By Dr Lindsey Zuloaga, Chief Data Scientist at HireVue – the global leader in video interviewing, assessments, chatbot and recruiting automation technology
Machine learning is an exciting field that is contributing to a new era of advanced automation by constantly learning from new data and enabling systems to evolve and improve over time. However, in a year that has been anything but ‘normal’, Data Scientists are faced with a significant issue – how they can counteract the impact of abnormal data caused by the pandemic?
The impact of COVID-19 on Data Science as a profession
The pandemic led to widespread cutbacks across a plethora of companies, stalling the development of talent in numerous industries. Fortunately for Data Scientists, they have been incredibly lucky to be in a high-demand field and able to do most of their jobs remotely. That being said, Data Science teams that had not proven their value or did not play a central role within their companies had a much higher risk of being cut.
The pandemic shook the industry in other ways as well, with COVID-19 proving hugely disruptive to Data Scientists’ models. Across industries and datasets, it was highly likely that the patterns and behaviors that Data Scientists were tracking were majorly distorted, presenting challenges to decision making. While some models may have been able to self-correct, many others have been rendered useless. With the inability to rely on historical data to train models and expect them to work as pre-pandemic, Data Scientists were tasked to work on new processes to keep deployed models responsive.
So, if the model is only as good as the data, what do we do when the data coming in does not reflect normal behaviors or situations? For many teams, the simple answer has been to shift away from automatic learning to a lot of manual intervention.
Naturally, in the hiring space, we saw a surge of hiring in certain areas and a decline in others. Some of our biggest customers put a complete pause on all hiring, like hospitality, while supermarket / grocery store hiring, for example, blew up. Trends are showing that a lot of people used this time to reevaluate their careers and change direction, and we saw major changes in how companies are hiring.

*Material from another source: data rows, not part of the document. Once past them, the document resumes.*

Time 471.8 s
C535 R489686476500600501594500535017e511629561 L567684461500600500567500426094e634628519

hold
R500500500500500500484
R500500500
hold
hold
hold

Our predictions for 2021 couldn’t rely entirely on Machine Learning tools – we had to look at the recovery trends and take into account a lot more contextual information that we were getting on the ground – through customer relationships, economic trends, etc. We learned to expect the opposite of what Machine Learning models might have told us – a recovery rather than a downward spiral.
What COVID-19 reminded us about bias and being good stewards of data
The staggering differences in the way ethnic minorities were adversely affected by the pandemic is something that couldn’t be ignored in public health responses, and it shouldn’t be ignored across industries as we move forward in our recovery. As Data Scientists, we always need to start with curiosity, and ask systems-level questions about the trends, anomalies, and patterns we’re seeing. These questions help us solve prediction problems by intervening when it’s appropriate and we’re seeing demographic differences in outcomes that can become baked into models, possibly propagating bias.
The approach to handling biased data will vary depending on the application. As an example of bias mitigation, at HireVue we build models to assess job candidates by predicting job-related outcomes from video interviews and games. Following the Equal Employment Opportunity Commission (EEOC) guidelines, we strive to minimize demographic group differences in outcomes. Our models are therefore optimized to both accurately predict the outcome while minimizing group differences. Meaning that certain input data which led to these differences gets de-weighted or ignored. We carefully and rigorously audit and test for bias related to age, gender, or ethnicity throughout the process — before, during, and after development of every assessment model. Models are regularly re-tested and re-trained to ensure bias does not creep in as the customer’s data and changing requirements of the job evolve.
Moving forward, something my team is on the lookout for is data anomalies stemming from the “shecession.” Women were 1.8 times more likely than men to have lost their jobs and have dramatically increased their unpaid caring roles for children and older relatives. Is this showing up in interview take-rates? Perhaps in length of answers because women were interviewing with kids in the next room? Once we understand the issues women are facing in the job market right now, we can determine if we counteract bias through math alone. The remedy may be quite different, depending on what we learn. It may be that changes to the candidate experience serve as a substantial remedy, such as encouragement to continue or re-record answers.
Learning from the anomalies and moving forward
From a data perspective alone, the past year has been a fascinating and instructive reminder about the value of Machine Learning. This totally unprecedented situation is a reminder that not every problem requires a black and white, mathematical solution. Data Science teams must stay informed about macro, sociological trends and how they’ll show up in data sets, then determine whether using automated learning, manual intervention, or a combination of both is appropriate.
As we slowly emerge from the pandemic and head into recovery, there might continue to be a chasm between what we see in the training data and the “real-world” data, but if as a profession, we remain both vigilant and agile, we can ensure our models continue to function as intended.